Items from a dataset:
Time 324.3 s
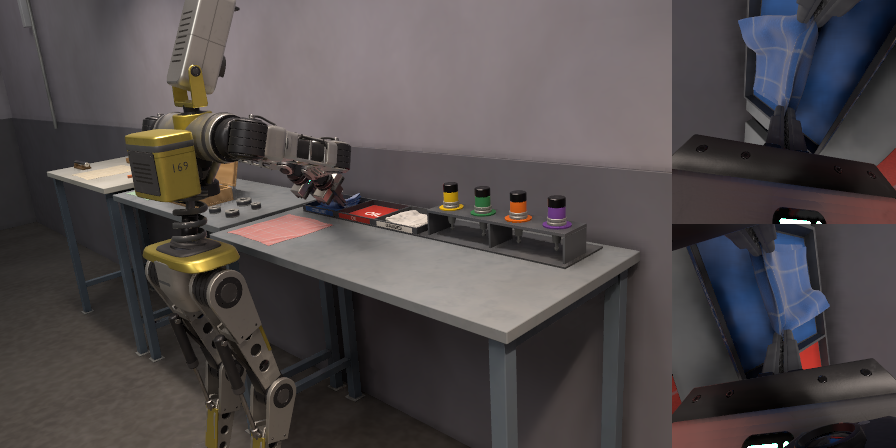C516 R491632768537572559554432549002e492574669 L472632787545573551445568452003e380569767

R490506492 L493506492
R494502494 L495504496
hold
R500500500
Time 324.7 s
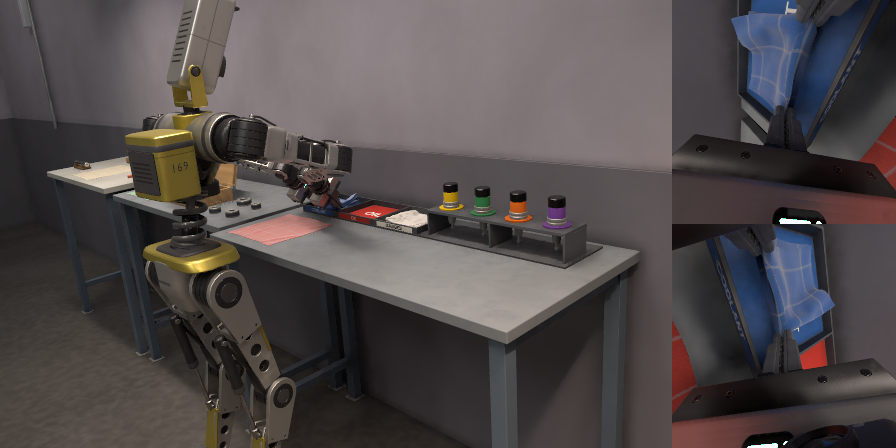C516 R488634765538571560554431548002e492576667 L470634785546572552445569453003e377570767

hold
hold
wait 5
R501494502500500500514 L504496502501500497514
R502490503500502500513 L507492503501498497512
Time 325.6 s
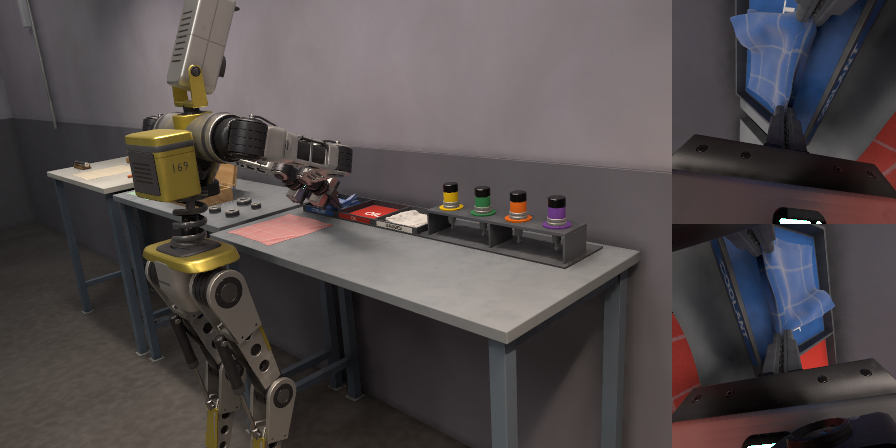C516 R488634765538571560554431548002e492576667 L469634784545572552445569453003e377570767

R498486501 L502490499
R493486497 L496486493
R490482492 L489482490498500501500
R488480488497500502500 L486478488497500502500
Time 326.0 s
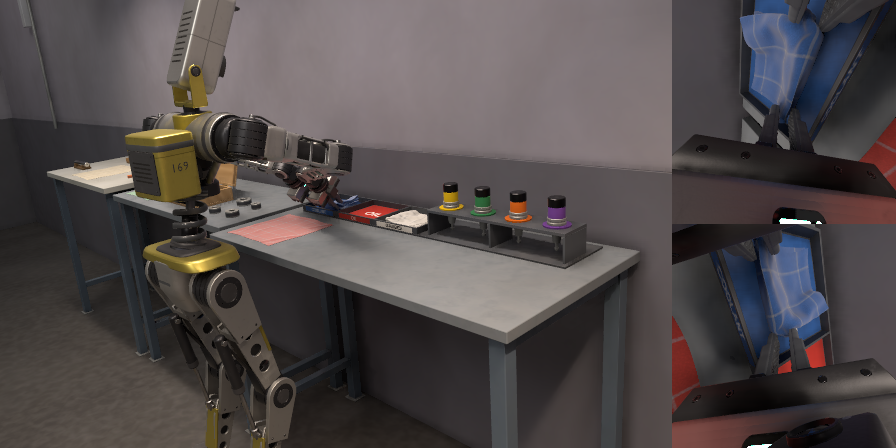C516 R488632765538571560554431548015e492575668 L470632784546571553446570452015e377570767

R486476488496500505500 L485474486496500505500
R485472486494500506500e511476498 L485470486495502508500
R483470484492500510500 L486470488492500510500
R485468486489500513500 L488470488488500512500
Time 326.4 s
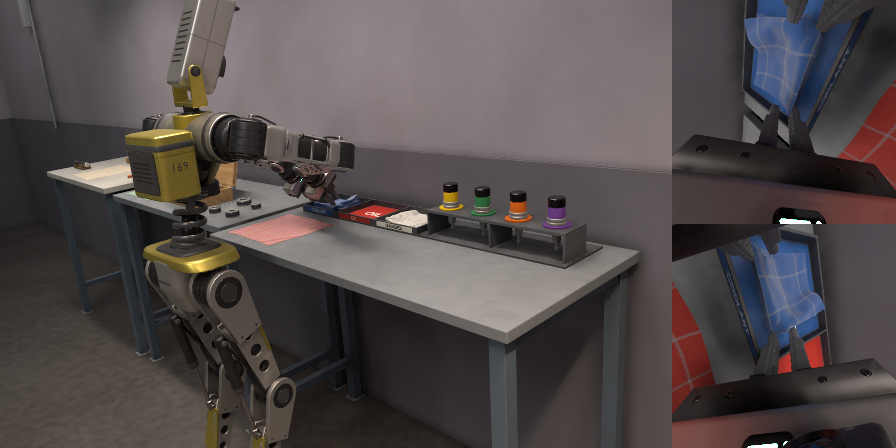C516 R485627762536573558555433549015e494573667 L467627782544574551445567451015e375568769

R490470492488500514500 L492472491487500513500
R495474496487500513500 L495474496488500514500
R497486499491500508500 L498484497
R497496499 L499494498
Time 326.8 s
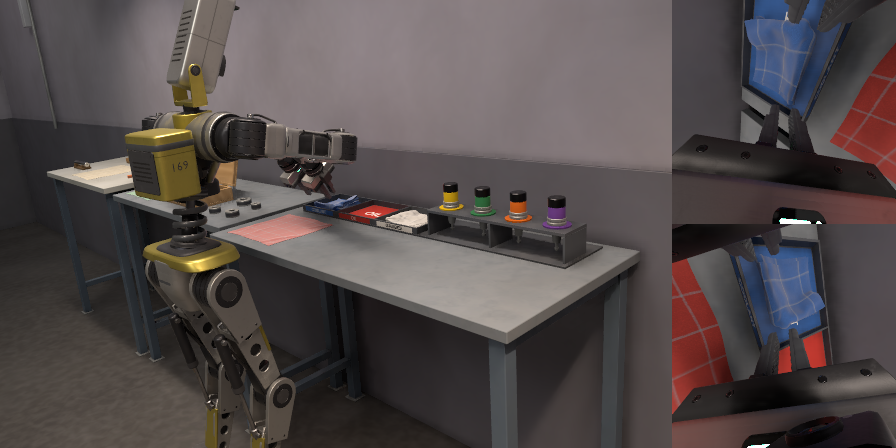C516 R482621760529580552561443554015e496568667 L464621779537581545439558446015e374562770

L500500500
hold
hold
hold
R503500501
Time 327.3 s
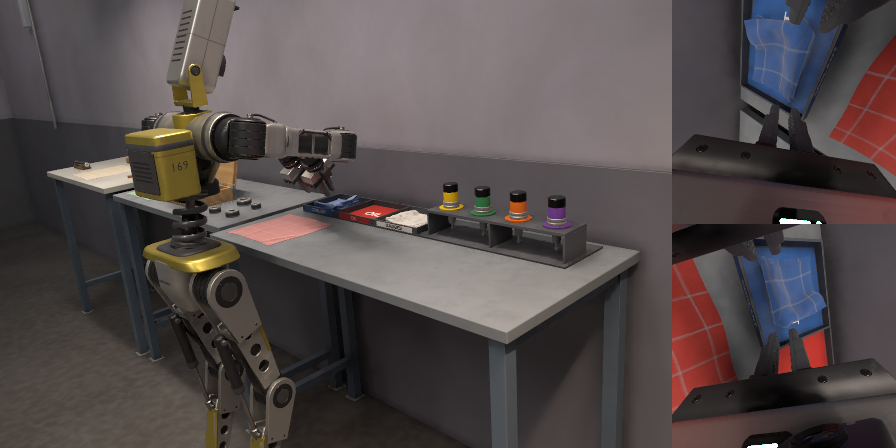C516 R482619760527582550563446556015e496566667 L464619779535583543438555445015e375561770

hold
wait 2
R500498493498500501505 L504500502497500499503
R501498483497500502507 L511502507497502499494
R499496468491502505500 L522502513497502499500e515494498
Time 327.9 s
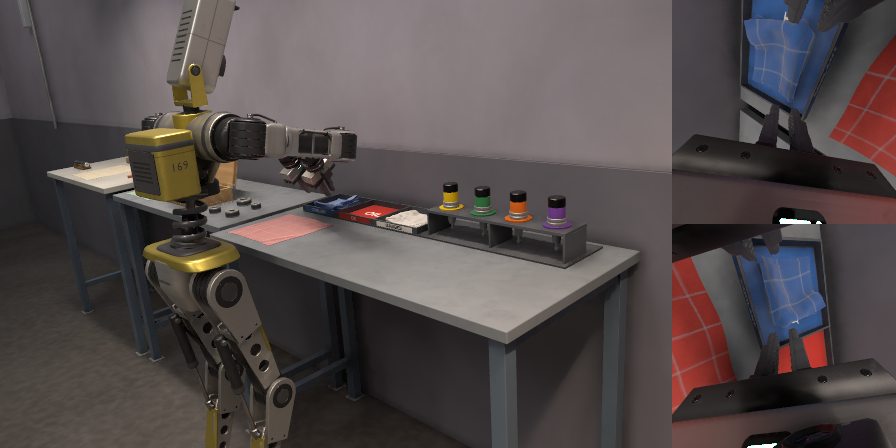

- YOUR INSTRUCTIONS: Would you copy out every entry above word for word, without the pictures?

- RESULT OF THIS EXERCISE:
Time 324.3 s
C516 R491632768537572559554432549002e492574669 L472632787545573551445568452003e380569767

R490506492 L493506492
R494502494 L495504496
hold
R500500500
Time 324.7 s
C516 R488634765538571560554431548002e492576667 L470634785546572552445569453003e377570767

hold
hold
wait 5
R501494502500500500514 L504496502501500497514
R502490503500502500513 L507492503501498497512
Time 325.6 s
C516 R488634765538571560554431548002e492576667 L469634784545572552445569453003e377570767

R498486501 L502490499
R493486497 L496486493
R490482492 L489482490498500501500
R488480488497500502500 L486478488497500502500
Time 326.0 s
C516 R488632765538571560554431548015e492575668 L470632784546571553446570452015e377570767

R486476488496500505500 L485474486496500505500
R485472486494500506500e511476498 L485470486495502508500
R483470484492500510500 L486470488492500510500
R485468486489500513500 L488470488488500512500
Time 326.4 s
C516 R485627762536573558555433549015e494573667 L467627782544574551445567451015e375568769

R490470492488500514500 L492472491487500513500
R495474496487500513500 L495474496488500514500
R497486499491500508500 L498484497
R497496499 L499494498
Time 326.8 s
C516 R482621760529580552561443554015e496568667 L464621779537581545439558446015e374562770

L500500500
hold
hold
hold
R503500501
Time 327.3 s
C516 R482619760527582550563446556015e496566667 L464619779535583543438555445015e375561770

hold
wait 2
R500498493498500501505 L504500502497500499503
R501498483497500502507 L511502507497502499494
R499496468491502505500 L522502513497502499500e515494498
Time 327.9 s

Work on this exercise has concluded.